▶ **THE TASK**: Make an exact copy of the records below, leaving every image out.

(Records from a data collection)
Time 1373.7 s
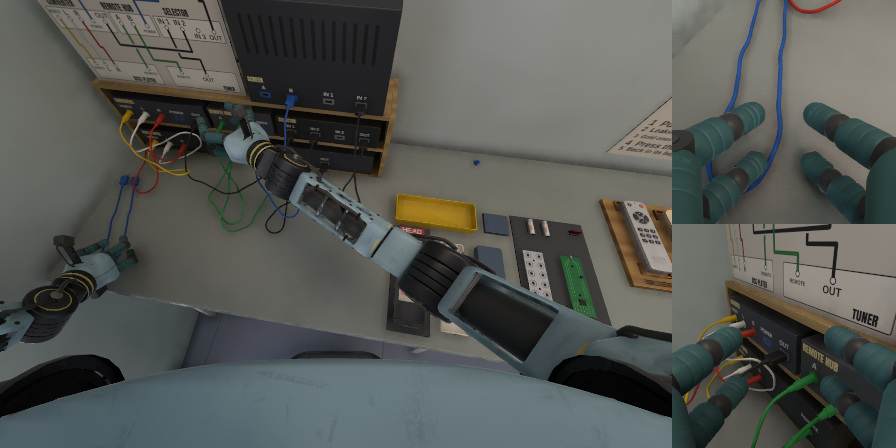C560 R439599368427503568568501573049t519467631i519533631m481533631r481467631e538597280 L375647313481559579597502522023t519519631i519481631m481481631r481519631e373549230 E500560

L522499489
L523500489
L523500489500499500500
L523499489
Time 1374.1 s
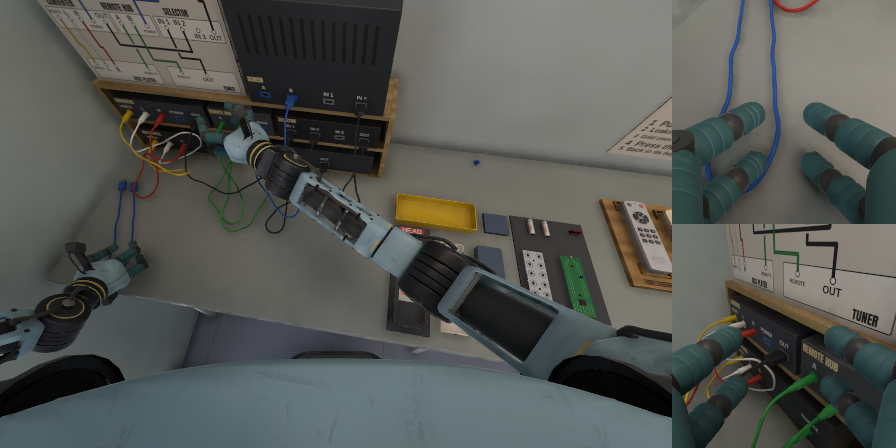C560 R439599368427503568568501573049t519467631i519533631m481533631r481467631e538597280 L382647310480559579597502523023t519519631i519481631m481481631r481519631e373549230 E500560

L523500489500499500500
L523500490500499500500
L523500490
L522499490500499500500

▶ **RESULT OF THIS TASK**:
Time 1373.7 s
C560 R439599368427503568568501573049t519467631i519533631m481533631r481467631e538597280 L375647313481559579597502522023t519519631i519481631m481481631r481519631e373549230 E500560

L522499489
L523500489
L523500489500499500500
L523499489
Time 1374.1 s
C560 R439599368427503568568501573049t519467631i519533631m481533631r481467631e538597280 L382647310480559579597502523023t519519631i519481631m481481631r481519631e373549230 E500560

L523500489500499500500
L523500490500499500500
L523500490
L522499490500499500500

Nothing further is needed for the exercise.